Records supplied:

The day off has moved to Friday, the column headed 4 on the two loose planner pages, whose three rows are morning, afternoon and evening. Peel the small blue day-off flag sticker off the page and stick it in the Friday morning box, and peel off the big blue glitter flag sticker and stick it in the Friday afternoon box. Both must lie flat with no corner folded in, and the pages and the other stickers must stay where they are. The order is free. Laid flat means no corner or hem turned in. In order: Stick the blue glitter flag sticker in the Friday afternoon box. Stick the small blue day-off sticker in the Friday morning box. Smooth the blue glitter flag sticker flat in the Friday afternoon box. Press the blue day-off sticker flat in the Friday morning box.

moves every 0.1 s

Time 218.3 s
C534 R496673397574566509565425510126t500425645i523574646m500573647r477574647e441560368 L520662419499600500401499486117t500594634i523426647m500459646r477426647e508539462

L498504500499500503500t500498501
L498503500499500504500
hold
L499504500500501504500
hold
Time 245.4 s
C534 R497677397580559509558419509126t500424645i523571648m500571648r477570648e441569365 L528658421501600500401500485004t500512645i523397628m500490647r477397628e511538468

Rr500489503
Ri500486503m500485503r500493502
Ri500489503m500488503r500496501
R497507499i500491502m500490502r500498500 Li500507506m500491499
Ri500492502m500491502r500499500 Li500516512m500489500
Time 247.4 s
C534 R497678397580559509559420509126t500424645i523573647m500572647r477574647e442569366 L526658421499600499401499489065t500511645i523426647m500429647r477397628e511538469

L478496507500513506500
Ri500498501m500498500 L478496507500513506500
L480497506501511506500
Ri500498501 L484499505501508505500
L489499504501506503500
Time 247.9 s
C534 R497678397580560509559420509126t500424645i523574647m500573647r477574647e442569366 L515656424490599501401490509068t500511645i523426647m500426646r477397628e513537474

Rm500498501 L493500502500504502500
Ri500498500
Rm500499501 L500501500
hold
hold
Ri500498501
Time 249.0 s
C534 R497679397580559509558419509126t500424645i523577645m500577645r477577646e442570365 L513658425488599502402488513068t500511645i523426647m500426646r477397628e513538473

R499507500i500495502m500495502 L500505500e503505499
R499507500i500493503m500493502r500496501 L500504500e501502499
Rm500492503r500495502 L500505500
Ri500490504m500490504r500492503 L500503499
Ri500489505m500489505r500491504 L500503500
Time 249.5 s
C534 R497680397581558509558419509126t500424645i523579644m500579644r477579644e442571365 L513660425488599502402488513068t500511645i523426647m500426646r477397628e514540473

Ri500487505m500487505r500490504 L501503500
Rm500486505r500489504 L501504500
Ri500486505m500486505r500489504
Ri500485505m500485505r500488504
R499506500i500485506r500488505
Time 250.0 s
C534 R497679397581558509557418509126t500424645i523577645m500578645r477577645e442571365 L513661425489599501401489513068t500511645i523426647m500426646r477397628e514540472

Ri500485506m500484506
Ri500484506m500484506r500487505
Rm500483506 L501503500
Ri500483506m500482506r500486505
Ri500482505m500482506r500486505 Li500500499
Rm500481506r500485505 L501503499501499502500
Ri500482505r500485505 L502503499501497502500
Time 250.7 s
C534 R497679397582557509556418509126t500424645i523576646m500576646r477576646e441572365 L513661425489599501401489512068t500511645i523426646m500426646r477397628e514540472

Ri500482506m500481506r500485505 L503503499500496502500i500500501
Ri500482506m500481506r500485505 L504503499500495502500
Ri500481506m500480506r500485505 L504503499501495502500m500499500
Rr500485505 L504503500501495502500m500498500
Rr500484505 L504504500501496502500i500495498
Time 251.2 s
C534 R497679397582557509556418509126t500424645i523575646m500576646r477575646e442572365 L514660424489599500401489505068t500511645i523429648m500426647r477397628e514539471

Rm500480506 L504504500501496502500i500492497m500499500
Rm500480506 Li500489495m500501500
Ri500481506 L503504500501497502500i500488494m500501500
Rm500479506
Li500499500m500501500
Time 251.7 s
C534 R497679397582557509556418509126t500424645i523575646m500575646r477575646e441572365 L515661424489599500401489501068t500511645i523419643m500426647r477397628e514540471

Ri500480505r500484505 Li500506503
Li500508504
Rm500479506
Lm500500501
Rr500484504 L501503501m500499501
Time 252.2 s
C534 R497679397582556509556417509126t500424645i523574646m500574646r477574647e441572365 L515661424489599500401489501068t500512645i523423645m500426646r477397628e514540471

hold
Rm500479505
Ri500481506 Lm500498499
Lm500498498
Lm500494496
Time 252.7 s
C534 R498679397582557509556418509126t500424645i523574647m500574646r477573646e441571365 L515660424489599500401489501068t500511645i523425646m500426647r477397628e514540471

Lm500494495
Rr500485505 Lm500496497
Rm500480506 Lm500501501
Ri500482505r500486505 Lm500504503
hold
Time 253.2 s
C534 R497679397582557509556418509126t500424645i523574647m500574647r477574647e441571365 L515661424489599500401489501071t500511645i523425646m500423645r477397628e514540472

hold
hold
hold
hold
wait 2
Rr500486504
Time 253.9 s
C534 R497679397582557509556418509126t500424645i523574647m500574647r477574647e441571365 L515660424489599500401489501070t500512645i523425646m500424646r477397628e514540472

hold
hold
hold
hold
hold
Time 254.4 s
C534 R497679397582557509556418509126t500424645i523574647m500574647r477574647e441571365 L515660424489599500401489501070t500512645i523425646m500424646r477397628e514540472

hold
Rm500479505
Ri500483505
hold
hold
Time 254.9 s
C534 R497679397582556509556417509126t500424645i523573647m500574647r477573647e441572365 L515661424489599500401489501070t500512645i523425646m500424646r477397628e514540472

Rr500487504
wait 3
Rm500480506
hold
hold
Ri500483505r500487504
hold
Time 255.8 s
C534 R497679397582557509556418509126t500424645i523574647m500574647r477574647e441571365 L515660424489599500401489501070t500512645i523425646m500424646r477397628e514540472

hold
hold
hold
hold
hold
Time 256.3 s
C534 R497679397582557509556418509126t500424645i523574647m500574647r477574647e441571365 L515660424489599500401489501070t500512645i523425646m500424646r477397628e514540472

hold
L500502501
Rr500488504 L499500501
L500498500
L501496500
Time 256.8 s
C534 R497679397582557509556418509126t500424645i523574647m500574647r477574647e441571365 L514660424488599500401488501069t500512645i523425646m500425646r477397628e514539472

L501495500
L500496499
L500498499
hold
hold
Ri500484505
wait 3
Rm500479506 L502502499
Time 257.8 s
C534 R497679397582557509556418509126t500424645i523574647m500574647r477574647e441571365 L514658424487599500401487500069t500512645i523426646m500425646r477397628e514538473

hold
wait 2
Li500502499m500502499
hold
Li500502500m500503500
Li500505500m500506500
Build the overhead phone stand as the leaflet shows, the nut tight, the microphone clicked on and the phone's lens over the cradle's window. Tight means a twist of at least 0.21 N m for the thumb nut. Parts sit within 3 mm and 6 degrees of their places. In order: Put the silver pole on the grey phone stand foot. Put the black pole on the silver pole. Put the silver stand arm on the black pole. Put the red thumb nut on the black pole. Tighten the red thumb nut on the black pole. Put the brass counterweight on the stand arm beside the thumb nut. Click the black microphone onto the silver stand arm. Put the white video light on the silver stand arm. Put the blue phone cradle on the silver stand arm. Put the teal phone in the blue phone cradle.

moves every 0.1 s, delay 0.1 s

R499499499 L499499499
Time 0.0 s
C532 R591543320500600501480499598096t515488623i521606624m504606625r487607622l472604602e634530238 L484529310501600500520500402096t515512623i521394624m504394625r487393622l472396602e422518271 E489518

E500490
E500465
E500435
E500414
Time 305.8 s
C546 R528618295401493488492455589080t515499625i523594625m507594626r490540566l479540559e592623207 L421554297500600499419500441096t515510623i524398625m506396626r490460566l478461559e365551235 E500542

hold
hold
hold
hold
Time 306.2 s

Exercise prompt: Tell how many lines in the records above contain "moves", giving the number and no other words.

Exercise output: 2